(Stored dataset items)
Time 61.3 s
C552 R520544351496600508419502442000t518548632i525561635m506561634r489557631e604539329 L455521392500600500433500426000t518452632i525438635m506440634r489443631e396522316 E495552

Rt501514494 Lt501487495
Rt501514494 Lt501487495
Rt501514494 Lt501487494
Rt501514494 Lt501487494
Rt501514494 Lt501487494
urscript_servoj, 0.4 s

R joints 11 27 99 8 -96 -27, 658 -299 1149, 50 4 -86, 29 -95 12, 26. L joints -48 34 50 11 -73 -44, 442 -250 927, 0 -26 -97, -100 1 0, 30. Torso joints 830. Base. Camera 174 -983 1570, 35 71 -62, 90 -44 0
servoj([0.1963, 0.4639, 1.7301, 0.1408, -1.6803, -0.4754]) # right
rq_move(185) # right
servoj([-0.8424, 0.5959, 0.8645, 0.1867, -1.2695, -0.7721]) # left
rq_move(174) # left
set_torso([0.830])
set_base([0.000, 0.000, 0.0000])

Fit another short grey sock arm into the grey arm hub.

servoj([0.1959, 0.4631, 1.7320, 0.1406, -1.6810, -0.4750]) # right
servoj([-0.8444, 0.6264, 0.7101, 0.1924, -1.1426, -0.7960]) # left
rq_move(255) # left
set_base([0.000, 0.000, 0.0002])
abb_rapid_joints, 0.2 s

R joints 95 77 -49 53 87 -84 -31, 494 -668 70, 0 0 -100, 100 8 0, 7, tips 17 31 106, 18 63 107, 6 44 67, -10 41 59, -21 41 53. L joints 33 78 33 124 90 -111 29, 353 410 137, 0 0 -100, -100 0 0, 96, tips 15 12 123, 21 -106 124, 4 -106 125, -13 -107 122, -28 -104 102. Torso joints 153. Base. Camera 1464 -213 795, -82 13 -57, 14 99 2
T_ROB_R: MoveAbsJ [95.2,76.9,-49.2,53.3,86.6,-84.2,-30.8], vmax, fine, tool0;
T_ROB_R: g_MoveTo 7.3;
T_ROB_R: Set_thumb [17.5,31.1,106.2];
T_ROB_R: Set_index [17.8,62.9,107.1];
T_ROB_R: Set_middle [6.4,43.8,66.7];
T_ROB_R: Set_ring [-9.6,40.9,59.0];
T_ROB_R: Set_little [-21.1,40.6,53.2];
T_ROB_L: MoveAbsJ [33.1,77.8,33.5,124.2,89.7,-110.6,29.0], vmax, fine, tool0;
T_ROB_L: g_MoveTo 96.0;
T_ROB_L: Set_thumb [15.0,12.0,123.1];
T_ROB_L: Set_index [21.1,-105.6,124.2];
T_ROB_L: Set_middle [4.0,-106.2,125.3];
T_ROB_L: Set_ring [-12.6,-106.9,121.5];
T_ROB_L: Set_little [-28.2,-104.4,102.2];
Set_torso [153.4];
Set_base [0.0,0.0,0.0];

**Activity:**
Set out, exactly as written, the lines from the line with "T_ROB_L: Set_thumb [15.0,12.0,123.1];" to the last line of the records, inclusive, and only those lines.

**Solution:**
T_ROB_L: Set_thumb [15.0,12.0,123.1];
T_ROB_L: Set_index [21.1,-105.6,124.2];
T_ROB_L: Set_middle [4.0,-106.2,125.3];
T_ROB_L: Set_ring [-12.6,-106.9,121.5];
T_ROB_L: Set_little [-28.2,-104.4,102.2];
Set_torso [153.4];
Set_base [0.0,0.0,0.0];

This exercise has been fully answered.